Трофимова; Ивана Ищукова
Боухарина; князя Володимера
Курлятева, князя Фёдора
Сисеева, Григоря Сидорова,
Андрея Шеина, сына его
Григоря и брата его Алексея.
В Ивановском Большом
отделано 17 человек,
да у 14 человек по руке
отсечено.
В Ивановском Меньшом
отделано 13 человек
с Исаковского женою,
Заборовского и с человеком,
да у 7 человек по руке
отделано.
В городищи Чермневе отделано
3 человека, Тевриза, да
племянника его Якова.
В Солославле отделано
2 человека.
В Бежицком Верху отделано
Ивановых людей 65 человек,
да у 12 по руке отделано. Андрея
да Григория Дятловых, Семёна
Олябьева, Фёдора Образцова,
Ивана Меншика Ларионова,
Ивана Ларионова, князя Семёна
Засекина Батышева, князя Ивана
князя Юрьева сына Смелаго
Засекина, Петра Шерефединова,
Павла племянника Ишукова,
Елизаря Шушерина, Фёдора
Услюмова Данилова, Дмитрея,
Юрия Дементиевых, Василя
Захарова с женою да 3 сыны,
Василия Федчищова, Ивана
Болышово Пелепелицына,
Ивана Меншово – Григориевы
дети Пелепелицына, Григория
Перепечина, Андрея Боухарина.
Глава 3. Зелье алтайского мурзы
Который уже день он лежал обеспамятован – Прошка даже пару раз прикладывался к царёву запястью: тёпел ли? Тайком заглядывала охрана, глазела на исхудавшего владыку в болезни. Портомои судачили возле корыт, чего ждать. Караульные слонялись без дела, а какие-то даже уходили рыбачить на речку, отделявшую слободу от крепости, уныло сидели на каменистом берегу, обсуждая, почему эта речка называется Серая, что приключилось с царём и не погонят ли их на войну с ногайцами, шалившими у границ.

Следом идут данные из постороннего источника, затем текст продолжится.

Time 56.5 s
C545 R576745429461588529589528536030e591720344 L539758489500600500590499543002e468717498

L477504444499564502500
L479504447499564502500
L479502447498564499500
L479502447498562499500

А приключилось то, что зелье алтайского мурзы утихомирило тело, лишив гнёта веса, но оставило свободными дух и слух, кои витали в тех пределах, куда нет доступа чужому глазу и чёрному сглазу, где тепло и безопасно.
Движением губ просил у Прошки пить. Тот бежал заваривать иван-чай в старом походном сбитнике. Поил, поправлял постели, укладывал поудобнее подушки, иногда по приказу ослабшего пальца подавал из ларчика кусочек ханки, тут же отправляемый в рот и запиваемый свежим сбитнем.

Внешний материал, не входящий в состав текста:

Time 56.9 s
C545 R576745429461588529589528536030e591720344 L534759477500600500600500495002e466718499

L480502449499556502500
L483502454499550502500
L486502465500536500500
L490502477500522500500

После нового кусочка душа умиротворялась настолько, что переставал понимать, о чём можно просить Богородицу, когда ему и так всего достаточно – и блаженства по горло, и счастья через край. Чего же ещё человеку надобно? От добра добра не ищут – зла чтоб не найти. А даже и найти! Не искупавшись во зле, не облачиться в добро, не ощутить его душистых оков!

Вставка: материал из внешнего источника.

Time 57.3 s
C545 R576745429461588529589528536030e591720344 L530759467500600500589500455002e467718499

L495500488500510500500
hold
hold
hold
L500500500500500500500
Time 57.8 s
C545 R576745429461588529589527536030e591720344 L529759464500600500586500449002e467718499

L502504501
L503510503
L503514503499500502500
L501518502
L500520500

Время от времени спускал ноги в чёботы, плёлся, опираясь на Прошку, до помойного ушата, кое-как, по капле, справлял малую нужду, сетовал, что никак не может сходить по-большому, и тащился обратно под перину, где можно беззаботно блуждать детской мыслью в кущах Коломенского, где он увидел свет. Или обниматься с вечно любимой женой Анастасией – горячей, трепетной, терпкой, нежной, временами такой страстной, словно блудные беси в неё вселились… Только с ней бы жил и жил, других баб не любя…
Сквозь дрёму больше по нюху, чем по слуху, по сладкой обвони от всяких трав узнавал приход Елисея Бомелия – тот, шаркая, покашливая, приглушённо говорил кому-то, что ныне нужно слепить десять шариков мал мала меньше и давать их по нисходящей, довести до горошины, до изюмины, до крохи малой – тогда возврат царя из сонных объятий papaver somniferum’а[41 - Мак опийный (лат.).] обратно к земной жизни будет не так болезнен; если же отнять сразу, то душа царя от внезапного горя может невзначай рухнуть туда, откуда возврата нет.
Слыша шёпоты проклятого мага, хрипел высохшим ртом, чтобы Бомелий убирался к своим колбам и ядам и не базлал тут своим писклявым языком – по нему, колдуну, и так костёр плачет:
– Иди отсюда, гадина, ворожец, козоёб! Прошка, гони прочь эту елдыгу костлявую! Да и котяру заодно вышиби! Вон Мурлыжка на столе по ендове языком елозит, шебуршун!